HTTPS? SSH? VPN? VoIP? SSL? All cracked wide open. Doesn’t that make you feel more secure, and help you sleep at night?
As I’ve said before, I understand the perceived need to try to get out ahead of those who are trying to do grave danger to a country. By investing so heavily into intercepting and decrypting the communications of average Americans and all internet traffic that passes through the United States, the NSA has stepped into the contemporary signal cracking arena. But is a wartime agency built to crack enemy signals still necessary in 2013? Terrorists don’t use Skype, and the signal-to-noise ratio of capturing this much data can’t be great.
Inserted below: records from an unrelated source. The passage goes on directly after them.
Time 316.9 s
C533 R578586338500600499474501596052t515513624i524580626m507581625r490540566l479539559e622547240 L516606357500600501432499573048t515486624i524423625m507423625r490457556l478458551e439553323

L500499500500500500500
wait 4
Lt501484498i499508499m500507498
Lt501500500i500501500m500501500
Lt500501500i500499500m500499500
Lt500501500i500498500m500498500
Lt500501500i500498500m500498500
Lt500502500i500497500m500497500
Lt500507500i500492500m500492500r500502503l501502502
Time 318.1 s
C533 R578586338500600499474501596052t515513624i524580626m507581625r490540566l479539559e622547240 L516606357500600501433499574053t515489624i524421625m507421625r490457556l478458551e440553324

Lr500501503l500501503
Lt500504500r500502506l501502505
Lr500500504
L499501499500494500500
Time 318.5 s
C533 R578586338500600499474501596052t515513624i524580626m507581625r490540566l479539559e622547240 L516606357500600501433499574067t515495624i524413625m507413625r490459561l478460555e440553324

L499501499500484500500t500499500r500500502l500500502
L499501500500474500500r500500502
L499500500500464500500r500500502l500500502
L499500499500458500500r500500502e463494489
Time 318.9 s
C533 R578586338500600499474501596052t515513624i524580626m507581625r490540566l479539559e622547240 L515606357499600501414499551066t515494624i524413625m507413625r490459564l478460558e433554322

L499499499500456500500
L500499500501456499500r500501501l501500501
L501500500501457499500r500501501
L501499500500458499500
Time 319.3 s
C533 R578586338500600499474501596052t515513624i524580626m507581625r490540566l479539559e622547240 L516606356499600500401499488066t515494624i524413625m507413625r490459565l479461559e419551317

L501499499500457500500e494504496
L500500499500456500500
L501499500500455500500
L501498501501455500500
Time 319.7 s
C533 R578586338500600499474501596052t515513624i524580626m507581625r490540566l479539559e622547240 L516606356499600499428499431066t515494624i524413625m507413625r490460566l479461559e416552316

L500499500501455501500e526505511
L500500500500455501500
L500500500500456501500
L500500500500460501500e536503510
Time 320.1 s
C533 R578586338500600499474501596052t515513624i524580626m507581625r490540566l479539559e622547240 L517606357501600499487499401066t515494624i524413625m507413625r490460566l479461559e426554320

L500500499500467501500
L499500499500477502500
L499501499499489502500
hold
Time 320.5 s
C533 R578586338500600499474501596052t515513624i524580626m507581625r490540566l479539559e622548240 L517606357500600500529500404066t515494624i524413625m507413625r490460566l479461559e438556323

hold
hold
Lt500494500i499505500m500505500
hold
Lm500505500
If you’re extremely concerned and/or paranoid, security analyst extraordinaire Bruce Schneier has put together a short list of countermeasures against NSA tapping. Perhaps most important is his third bullet-point:
Assume that while your computer can be compromised, it would take work and risk on the part of the NSA – so it probably isn’t. If you have something really important, use an air gap. Since I started working with the Snowden documents, I bought a new computer that has never been connected to the internet. If I want to transfer a file, I encrypt the file on the secure computer and walk it over to my internet computer, using a USB stick. To decrypt something, I reverse the process. This might not be bulletproof, but it’s pretty good.
You’re probably not a target. That’s not to say that you shouldn’t be at all concerned, but it would take a great deal of work for the NSA to start targeting anyone who has ever used Limewire or BitTorrent. The paradox of them collecting so much data and being as invasive as they are is that they have to be extremely particular in how they comb through all that they have collected.